Small Biz Owners are tricked into using it. Intuit, the maker of Quickbooks, lures its new customers, small business starters, with its sleek marketing and easy-on-the-eyes Quickbooks dashboard. That’s the whole point. Intuit wants you to think you can do the books yourself. If you can do your personal finances, why can’t you manage your business’s as well, especially since you can’t afford a bookkeeper yet? Isn’t it just recording checks going out and deposits coming in? Especially since online business banking can sync with any version of Quickbooks, what will be so hard about it?

As with anything important and meaningful in life, bookkeeping may look simple at first, but looks can be deceiving.

Knowing Quickbooks doesn’t necessarily mean you understand accounting, specifically Generally Accepted Accounting Principles, or GAAP. A disciplined, experienced bookkeeper knows, understands, speaks, and breathes GAAP, as do all accountants, auditors, financial consultants, CFO’s, controllers, and the IRS.

Basically this means as a small business owner, you probably wear a dozen hats on a daily basis for your company, including bookkeeper. But don’t kid yourself. You’re just recording the in’s and out’s, maybe even syncing with your online banking. But Income Statements? Balance Sheet? No one who looks at business financials professionally will take your work on Quickbooks seriously. I know, because this is how I make a living. You should see the look on the faces of the accountants I help with their clients’ mess of books.

Quickbooks (but more so accounting itself) may be too steep of a learning curve for business owners, but the software is also too simple and confined for technical bookkeeper and accounting professionals. It’s nicely stuck in a purgatory. But then again, Intuit’s business model isn’t about that mid-level, mid-range. It’s all about entry-level for them.

You can easily abuse Quickbooks. If you don’t know what you’re doing, you can easily delete transactions literally with one click. I just did that myself the other week. It was a long transaction, too, with over a dozen line items. Luckily there’s Audit Trail and sure enough, the ghost of the accidentally deleted transaction was there for my reference.

Online vs Desktop vs Mac: They’re all different. On the outside, they look very similar, of course. But in practice, for a regular user it’s different. Switches, features, toggles, icons, options; they may be there for one version, but non-existent for another.

Your tax accountant may not know how to use it that well. This surprises me, too. You would think it’s only logical that your CPA would be a wizard on your bookkeeping software, but a lot of them are not. Why? Because they actually use it not as often as you think. They mostly use tax software and spreadsheets, and the only thing they need from Quickbooks is a reliable set of financial statements. For that to be produced, you’ll need a reliable bookkeeper.

The competing products aren’t as good. But if they are, no one knows how to use them. Xero? Freshbooks? Peachtree? Do you really want to use the competitors’ software, that when combined, they only make up 10% of the market? Even if it is a good product — which I haven’t found them to be — you won’t find many bookkeepers who know how to use it properly.

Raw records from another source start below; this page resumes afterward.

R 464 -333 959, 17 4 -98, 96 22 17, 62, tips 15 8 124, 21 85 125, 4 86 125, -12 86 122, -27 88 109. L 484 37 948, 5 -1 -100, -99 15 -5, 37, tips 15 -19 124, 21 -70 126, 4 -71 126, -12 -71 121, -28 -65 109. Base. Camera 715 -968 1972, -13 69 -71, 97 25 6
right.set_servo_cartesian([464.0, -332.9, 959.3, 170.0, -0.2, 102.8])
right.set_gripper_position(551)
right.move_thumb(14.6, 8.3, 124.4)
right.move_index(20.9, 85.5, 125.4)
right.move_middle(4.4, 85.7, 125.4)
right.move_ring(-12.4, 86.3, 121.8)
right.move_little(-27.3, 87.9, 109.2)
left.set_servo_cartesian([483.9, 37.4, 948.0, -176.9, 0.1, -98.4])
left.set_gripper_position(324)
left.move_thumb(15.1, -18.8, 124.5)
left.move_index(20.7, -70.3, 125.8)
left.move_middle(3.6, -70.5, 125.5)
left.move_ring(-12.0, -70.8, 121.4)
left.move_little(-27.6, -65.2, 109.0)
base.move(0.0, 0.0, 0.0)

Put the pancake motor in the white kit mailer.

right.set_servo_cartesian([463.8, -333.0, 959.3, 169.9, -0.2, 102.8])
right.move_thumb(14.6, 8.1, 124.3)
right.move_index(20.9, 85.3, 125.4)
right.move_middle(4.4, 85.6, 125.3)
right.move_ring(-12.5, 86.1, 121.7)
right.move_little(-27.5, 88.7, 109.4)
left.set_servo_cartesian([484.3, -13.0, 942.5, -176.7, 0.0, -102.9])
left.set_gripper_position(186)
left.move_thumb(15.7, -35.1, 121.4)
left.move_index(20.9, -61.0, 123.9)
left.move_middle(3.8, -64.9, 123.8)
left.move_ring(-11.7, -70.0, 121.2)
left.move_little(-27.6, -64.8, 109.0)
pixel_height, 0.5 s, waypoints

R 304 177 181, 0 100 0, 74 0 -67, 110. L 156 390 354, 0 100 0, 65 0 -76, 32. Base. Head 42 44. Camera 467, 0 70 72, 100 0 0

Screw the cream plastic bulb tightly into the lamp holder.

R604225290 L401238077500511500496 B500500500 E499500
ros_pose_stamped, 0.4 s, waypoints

A necessary evil, but also the devil you know. Quickbooks is just a tool like anything else you use in your business. So make it do your bidding. As long as you have a smart, resourceful and knowledgeable bookkeeper on hand, it is a solid small business accounting software. Unless your company does at least 25 million in revenue per year and you can set aside $15k per year for a fancy ERP-level software, Quickbooks will be the necessary devil you know.